By: Dr. Paul Fishwick, UT Dallas

When I first learned about computers, I learned FORTRAN programming. It was the programming language that dominated the scene back in, and before, the early 70s. In today’s world, we have numerous efforts that go by monikers such as “code.” We are told, “learning how to code” is good for your career, and it is fun. While I favor the phrase “programming” because “code” is a bit too narrow (think of Morse code or the ENIGMA code), programming is not without its double meanings. When TV producers talk about programming, they are referring to listings and scheduling. Coding or programming? Either will do.
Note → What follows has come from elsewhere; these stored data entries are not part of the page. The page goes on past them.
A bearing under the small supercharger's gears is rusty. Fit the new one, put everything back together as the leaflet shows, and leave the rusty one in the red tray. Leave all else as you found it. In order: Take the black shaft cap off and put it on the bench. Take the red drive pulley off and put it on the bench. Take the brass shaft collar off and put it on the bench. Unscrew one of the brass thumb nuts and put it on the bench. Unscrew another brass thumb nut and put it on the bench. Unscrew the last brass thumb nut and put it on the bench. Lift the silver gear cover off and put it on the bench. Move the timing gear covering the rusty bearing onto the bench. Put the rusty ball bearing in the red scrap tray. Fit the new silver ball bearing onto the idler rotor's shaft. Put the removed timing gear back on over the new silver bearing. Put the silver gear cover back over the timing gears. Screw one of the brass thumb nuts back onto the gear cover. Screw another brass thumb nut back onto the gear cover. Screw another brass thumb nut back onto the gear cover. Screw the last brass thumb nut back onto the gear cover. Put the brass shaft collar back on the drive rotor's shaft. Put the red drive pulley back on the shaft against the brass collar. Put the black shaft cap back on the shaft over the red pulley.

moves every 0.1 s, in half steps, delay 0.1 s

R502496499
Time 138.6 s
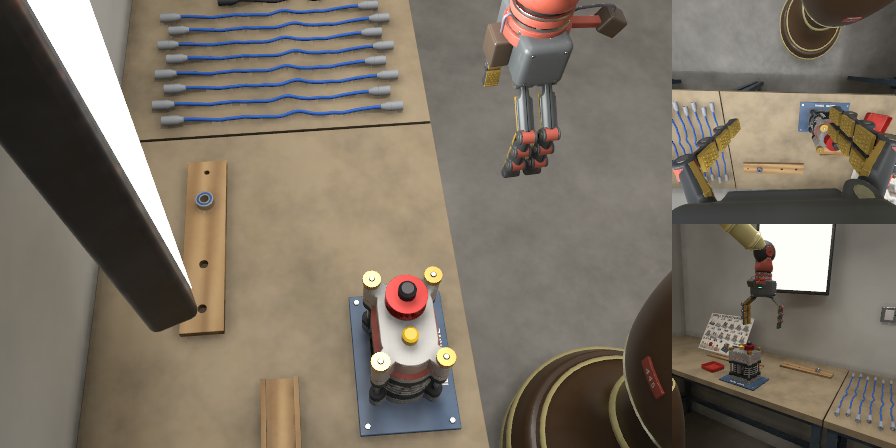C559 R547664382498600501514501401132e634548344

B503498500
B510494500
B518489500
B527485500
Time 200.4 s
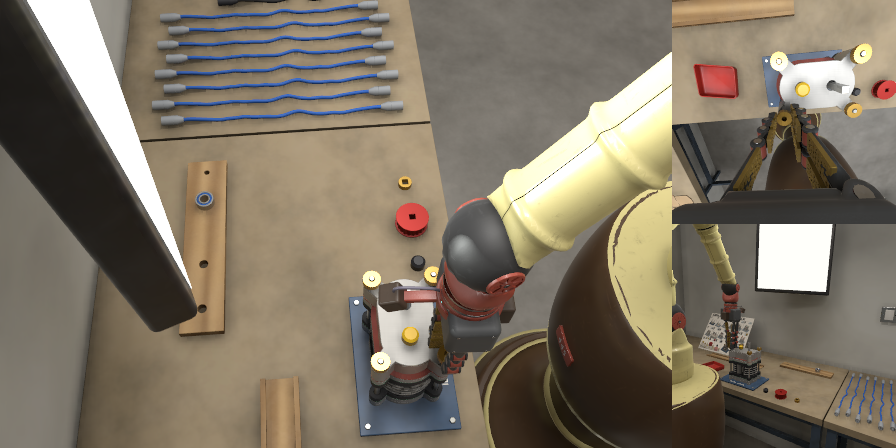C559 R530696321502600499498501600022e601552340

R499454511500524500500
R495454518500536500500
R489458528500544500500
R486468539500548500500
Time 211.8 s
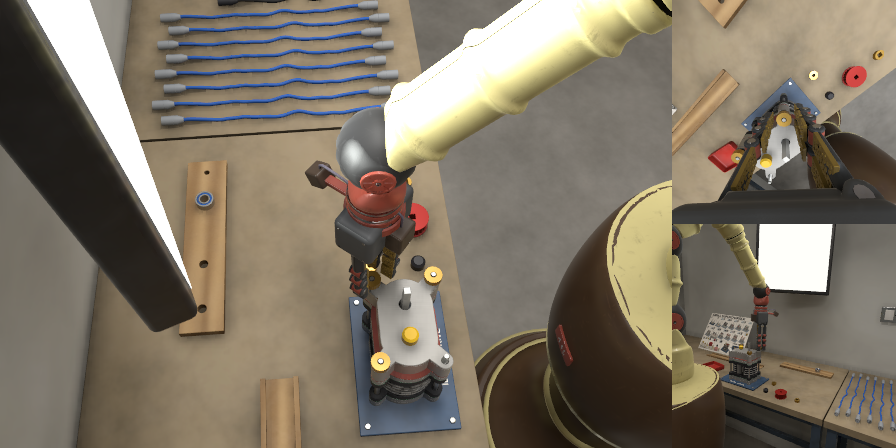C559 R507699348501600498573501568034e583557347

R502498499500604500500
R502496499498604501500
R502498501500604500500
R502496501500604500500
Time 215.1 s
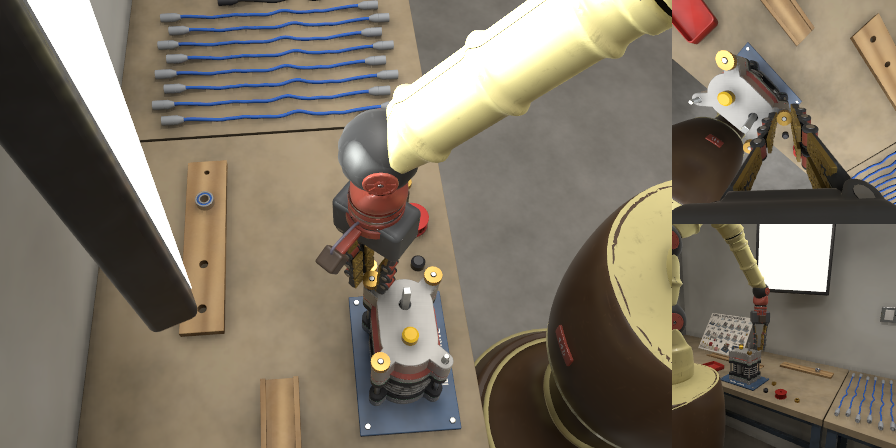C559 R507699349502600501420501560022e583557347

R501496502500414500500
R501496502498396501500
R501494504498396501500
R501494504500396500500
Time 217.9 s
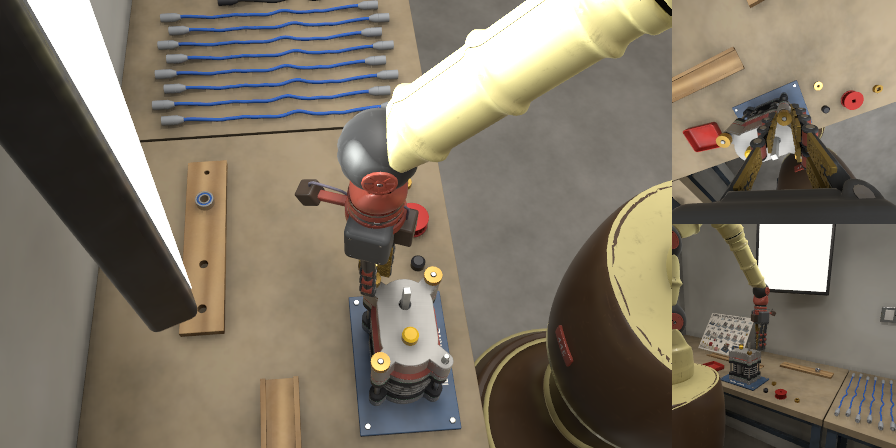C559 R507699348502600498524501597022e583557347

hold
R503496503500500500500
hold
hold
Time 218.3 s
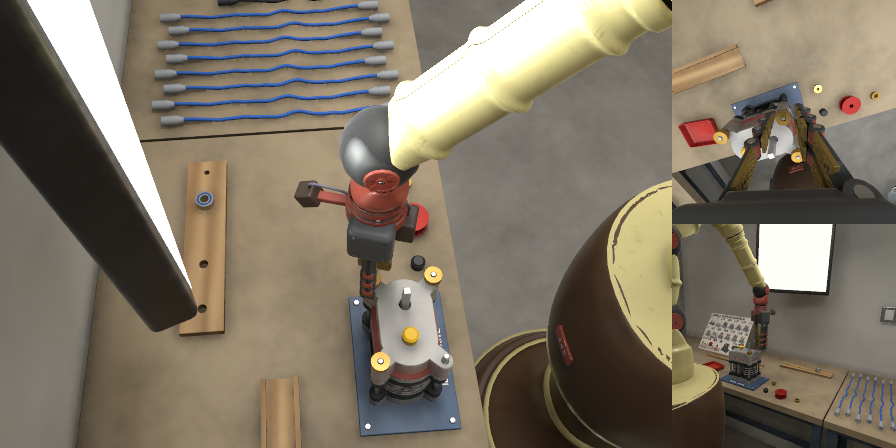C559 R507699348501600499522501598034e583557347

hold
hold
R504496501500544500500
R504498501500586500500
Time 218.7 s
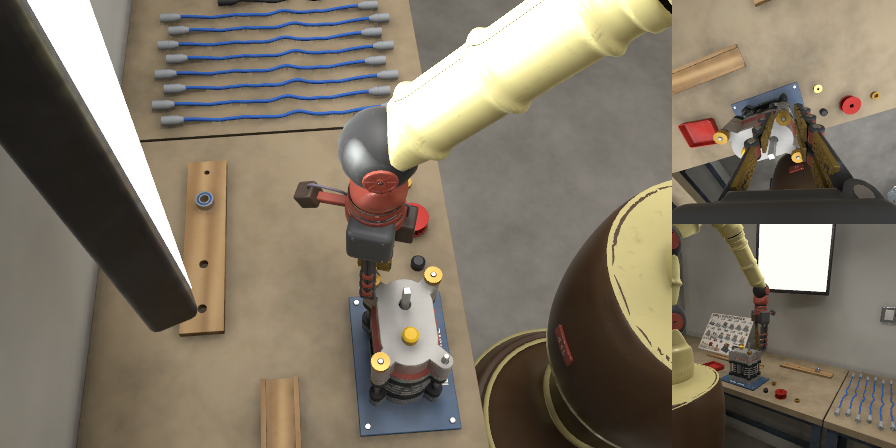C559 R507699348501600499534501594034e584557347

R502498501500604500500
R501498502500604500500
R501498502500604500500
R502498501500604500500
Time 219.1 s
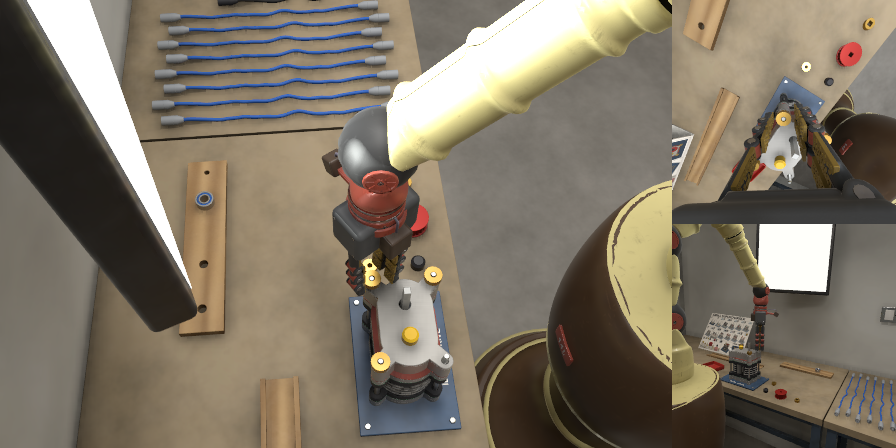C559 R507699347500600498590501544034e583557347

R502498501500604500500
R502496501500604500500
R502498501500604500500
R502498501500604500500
The issue I have with coding is that it really does not represent true computer science. Consider chemistry or physics lab. In such a lab, you explore the science. In a chemistry lab, there are Bunsen burners, sources for gas and water, lots of differently shaped glass containers, and rubber tubing. When you engage in a chemistry lab, you are doing practical chemistry but you are not learning the essence of chemistry: how atoms are defined, how reactions occur. This is how you can view coding. Coding is like going to the chemistry lab. You learn practical modes of doing computer science. But, if you want to learn real computer science, you must look elsewhere.
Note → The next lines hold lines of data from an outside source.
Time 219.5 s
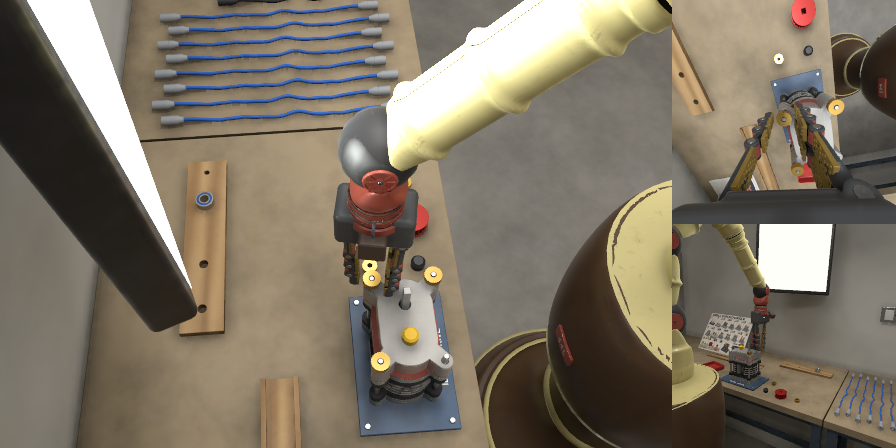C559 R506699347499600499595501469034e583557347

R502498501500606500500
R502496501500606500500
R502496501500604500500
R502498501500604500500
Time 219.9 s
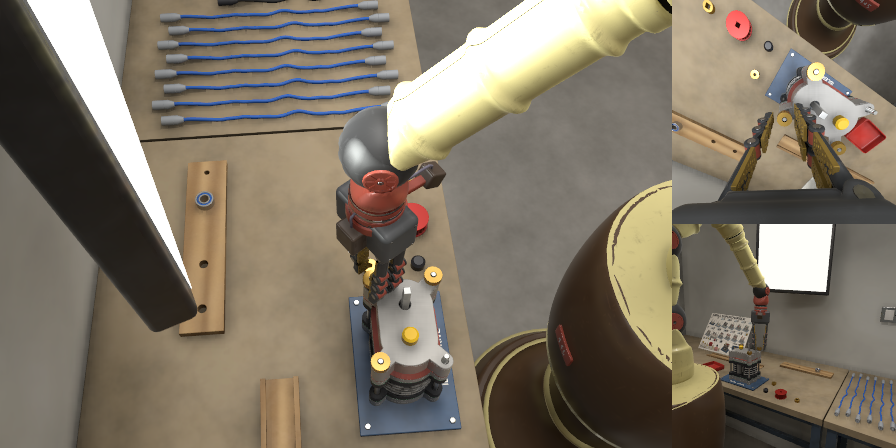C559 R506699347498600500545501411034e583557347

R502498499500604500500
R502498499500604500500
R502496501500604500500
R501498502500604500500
This is where “theory” comes into play. Computer science at its most fundamental conception is a theory of information. How is information stored, retrieved, and structured? How does information flow? This theory goes well beyond computers. You may have heard that a food recipe is like an algorithm. That is true. An algorithm is a type of flow of control that can explain everything from how you open and close a door to the flowcharts defining how society regulates industry. Here are some example theoretical concepts:

Set Theory & Logic — representing knowledge about something. Logic is often taught by starting with the Greeks and Aristotle’s syllogism. From syllogism, we progress to propositional logic. “Fred eats potatoes and Mary drinks soda” in propositional logic would be coded as P ^ Q with P=”Fred eats potatoes” and Q=”Mary drinks soda”. From there, we can add inference and we can also group terms together. Predicate (First order) logic takes things to the next level. Set theory is our way of organizing the world. A lot of diagrams are rooted in logic. For instance, you may know of concept maps, semantic networks, or mind maps. Essentially, these are diagrammatic representations of logic.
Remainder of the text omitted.